A partir de janeiro de 2013, as Prefeituras, em muitos casos, foram reestruturadas com a chegada de novos gestores, e em outros municípios, estão se mantendo inalterados, em estrutura física, organizacional e funcional, dando continuidade às gestões, anteriormente instaladas. Neste aspecto, surge uma grande interrogação: Os municípios, após o processo eleitoral, terão continuidade de gestão? Os projetos com recursos do governo Federal, de saneamento, habitação, agricultura familiar, entre outros, que se encontram em andamento, serão concluídos? Existe corpo funcional da área tecnológica (engenheiro, arquiteto e outros) que possam dar subsídio técnico para os novos gestores?

Quais os prejuízos para a sociedade, quando as Prefeituras perdem seus funcionários (fruto do processo de terceirização) quando há divergência política no âmbito municipal?

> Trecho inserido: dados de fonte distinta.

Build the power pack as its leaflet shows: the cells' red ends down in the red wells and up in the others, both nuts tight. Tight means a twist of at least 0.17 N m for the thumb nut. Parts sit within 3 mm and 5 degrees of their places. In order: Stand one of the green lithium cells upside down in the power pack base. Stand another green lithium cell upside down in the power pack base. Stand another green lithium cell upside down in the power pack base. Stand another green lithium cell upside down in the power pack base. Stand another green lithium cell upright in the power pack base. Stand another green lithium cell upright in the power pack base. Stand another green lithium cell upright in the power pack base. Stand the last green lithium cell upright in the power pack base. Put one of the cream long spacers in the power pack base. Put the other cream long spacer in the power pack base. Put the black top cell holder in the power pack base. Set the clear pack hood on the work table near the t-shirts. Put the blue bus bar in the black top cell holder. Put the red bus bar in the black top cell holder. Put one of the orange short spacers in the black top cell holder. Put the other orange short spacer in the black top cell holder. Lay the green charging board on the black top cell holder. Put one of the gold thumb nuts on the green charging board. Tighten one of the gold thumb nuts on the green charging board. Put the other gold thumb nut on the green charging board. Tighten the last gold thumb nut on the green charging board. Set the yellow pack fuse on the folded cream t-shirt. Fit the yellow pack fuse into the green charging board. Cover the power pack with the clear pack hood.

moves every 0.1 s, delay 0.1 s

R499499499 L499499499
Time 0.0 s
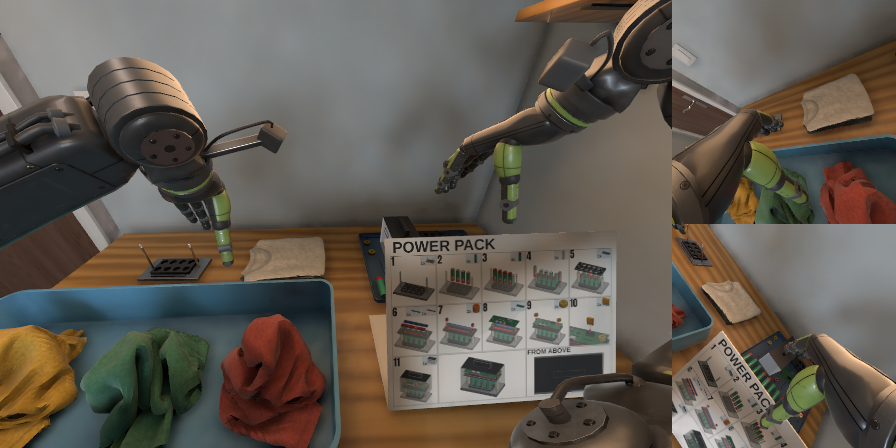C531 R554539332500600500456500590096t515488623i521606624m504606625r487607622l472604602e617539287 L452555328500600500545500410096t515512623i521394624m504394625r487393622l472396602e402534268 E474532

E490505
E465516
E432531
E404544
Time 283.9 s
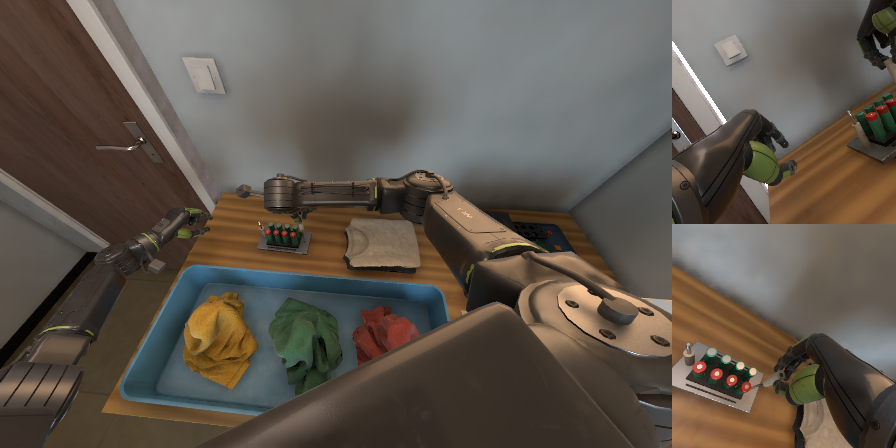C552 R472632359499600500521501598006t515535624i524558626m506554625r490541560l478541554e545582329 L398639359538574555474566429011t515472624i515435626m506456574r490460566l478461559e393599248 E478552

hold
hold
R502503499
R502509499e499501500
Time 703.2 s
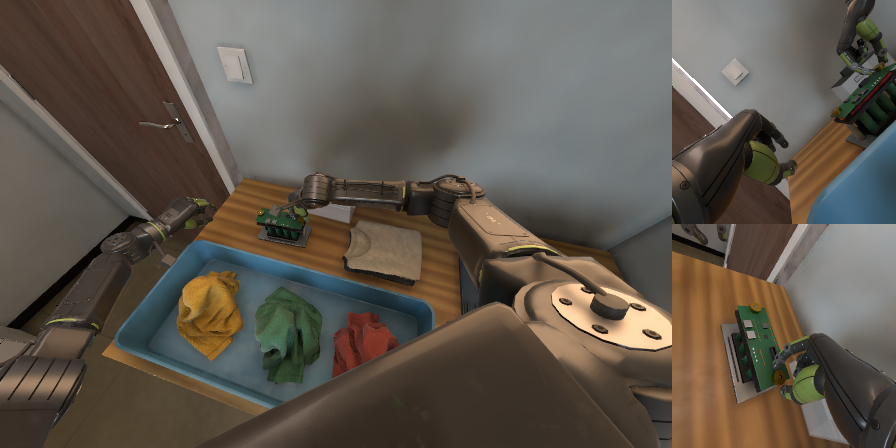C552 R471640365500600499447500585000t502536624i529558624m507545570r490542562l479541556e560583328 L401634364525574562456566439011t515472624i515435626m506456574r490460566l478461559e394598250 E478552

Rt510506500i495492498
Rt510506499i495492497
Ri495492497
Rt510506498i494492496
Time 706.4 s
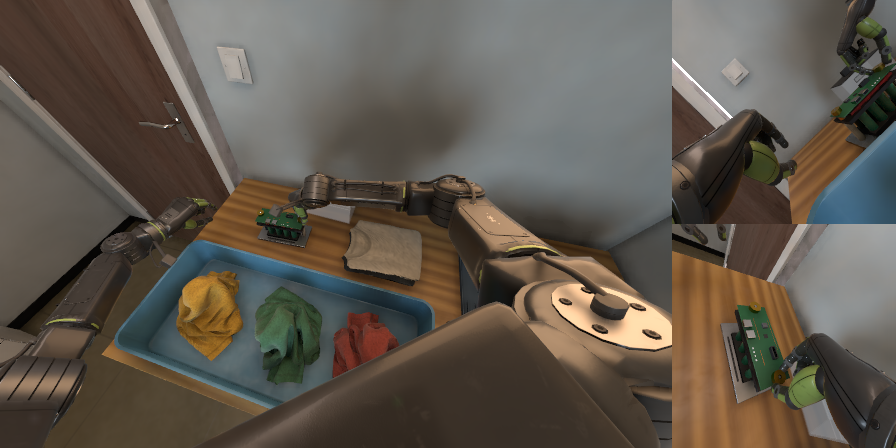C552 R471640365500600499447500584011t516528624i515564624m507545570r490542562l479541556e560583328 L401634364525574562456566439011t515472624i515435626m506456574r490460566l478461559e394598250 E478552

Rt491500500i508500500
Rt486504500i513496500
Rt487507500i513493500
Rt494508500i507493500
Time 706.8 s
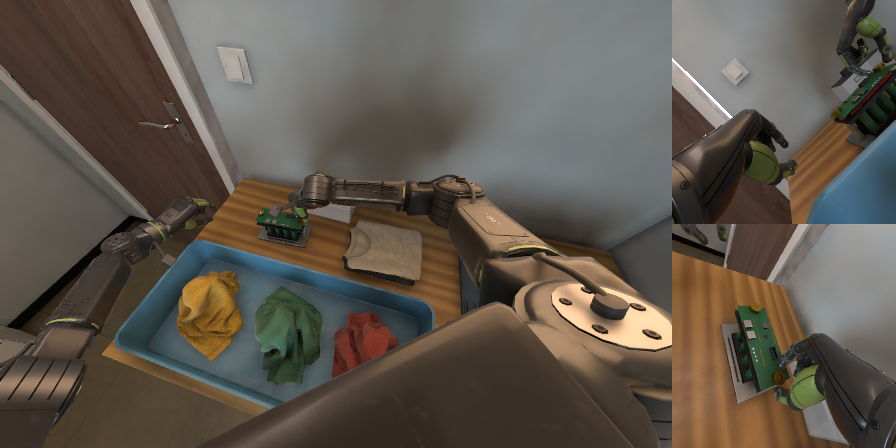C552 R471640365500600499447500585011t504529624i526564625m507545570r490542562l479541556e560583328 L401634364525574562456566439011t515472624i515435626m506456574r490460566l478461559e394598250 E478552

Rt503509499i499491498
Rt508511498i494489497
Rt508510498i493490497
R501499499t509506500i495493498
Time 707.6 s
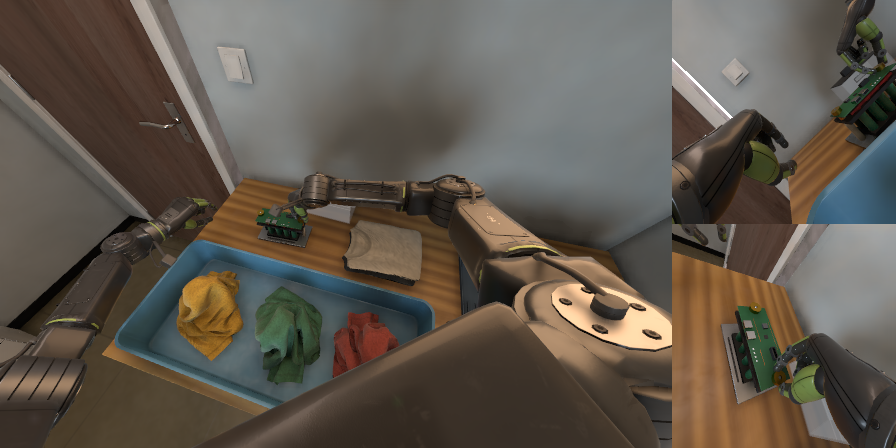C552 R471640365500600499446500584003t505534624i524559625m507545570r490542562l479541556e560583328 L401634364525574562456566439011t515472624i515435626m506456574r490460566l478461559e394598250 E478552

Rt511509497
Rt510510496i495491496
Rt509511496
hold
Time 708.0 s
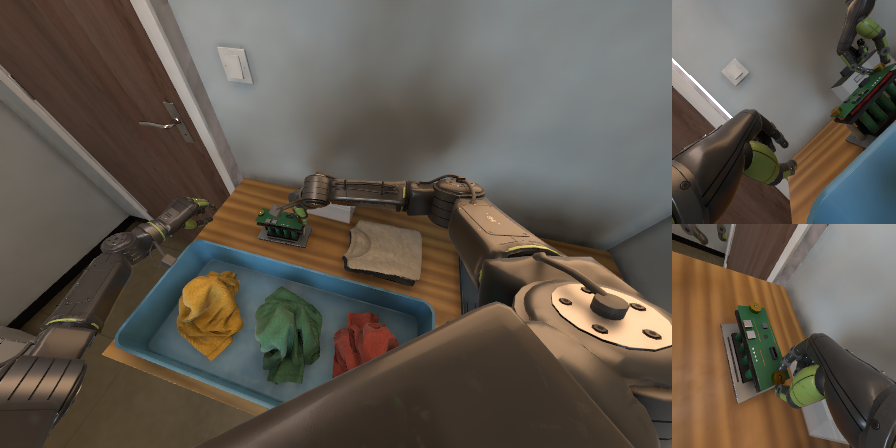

Com base nestes questionamentos e no conhecimento da situação em que se encontra a maioria dos municípios brasileiros, o Senge-CE com o apoio de diversas entidades nacionais, apresentou na 3ª Conferência Nacional das Cidades, em Brasília, uma proposta de criação de um Programa Nacional de Assistência Técnica em Desenvolvimento Urbano, com equipes multidisciplinares de profissionais (engenheiros, arquitetos, agrônomos, geólogos, geógrafos, advogados e assistentes sociais – com visão em legislação e atividades de desenvolvimento urbano) admitidos por meio de concurso público, para implementação de ações preventivas de acompanhamento, execução e fiscalização em desenvolvimento urbano. Os recursos para o financiamento desse programa deverão vir da União, Estados e Municípios em consonância com a lei de assistência técnica.